3 Rs Approaches For The Study Of Sig- Naling Events Triggered By Pesticide Induced Neurotoxicity
- Autores
- Conde, Melisa Ailén; Maniscalchi, Athina; Nicasio, Leticia; Benzi Juncos, Oriana Nicole; Alza, Natalia Paola; Salvador, Gabriela Alejandra
- Año de publicación
- 2023
- Idioma
- inglés
- Tipo de recurso
- documento de conferencia
- Estado
- versión publicada
- Descripción
- Maneb (MB), a dithiocarbamate pesticide, can cross the blood-brain barrier and is considered an environmental risk factor associated with Parkinsonism. Our aim was to characterize redox signaling during MB-induced neurotoxicity in different experimental models according to the 3Rs principle. Taking into account full Replacement we firstly exposed neuronal cell line cultures to MB and we detected increased expression levels of the redox sensitive transcription factor Nrf2 and its regulator Sirt1. Neuronal MB exposure also triggered the increase of lipid peroxidation, GSH depletion, GpX4 downregulation and mitochondrial alterations, indicating that ferroptosis is involved in the mechanism of cell death. We confirmed these results in a model of relative Replacement by using glial mixed primary cultures. We also demonstrate that Nrf2/Sirt1 signaling is a protective strategy against neurotoxicity. Based on these results and with the aim of evaluating phenotypical aspects for establishing a preclinical model, we design an experimental paradigm with C57BL/6 mice. Following Refinement criteria, treatments were performed with the supervision of a veterinarian who care the animal welfare during the entire procedure.
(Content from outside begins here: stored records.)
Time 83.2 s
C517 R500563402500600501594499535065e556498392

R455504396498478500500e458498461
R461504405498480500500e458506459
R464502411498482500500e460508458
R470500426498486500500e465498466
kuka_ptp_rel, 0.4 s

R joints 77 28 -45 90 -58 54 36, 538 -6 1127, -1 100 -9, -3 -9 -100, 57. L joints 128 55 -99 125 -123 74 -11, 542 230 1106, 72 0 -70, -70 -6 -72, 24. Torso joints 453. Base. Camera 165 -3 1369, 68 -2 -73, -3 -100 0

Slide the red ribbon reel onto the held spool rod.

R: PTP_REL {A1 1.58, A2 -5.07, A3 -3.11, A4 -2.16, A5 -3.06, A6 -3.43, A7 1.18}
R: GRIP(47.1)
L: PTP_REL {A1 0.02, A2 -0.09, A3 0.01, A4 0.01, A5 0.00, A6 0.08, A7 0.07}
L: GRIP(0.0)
C57BL/6 mice (18-20g) were intraperitoneally injected with MB (100 mg/kg) for 6 weeks. Behavioral tests (Open Field and Rotarod) were performed on week 3 and 6 of treatment. One day after the last administration, animals were sacrificed by cervical dislocation. Forebrain, midbrain and hindbrain were separated for molecular determinations. To apply the Reduction criteria all other animal organs were used for related investigations. MB-treated animals showed a decrease in total distance travelled, supported and unsupported rears and in falling latency. These results indicate that MB neurotoxicity triggers a parkinsonian phenotype in C57BL/6. The results presented here constitute a platform for toxicological and preclinical studies according to 3Rs principles.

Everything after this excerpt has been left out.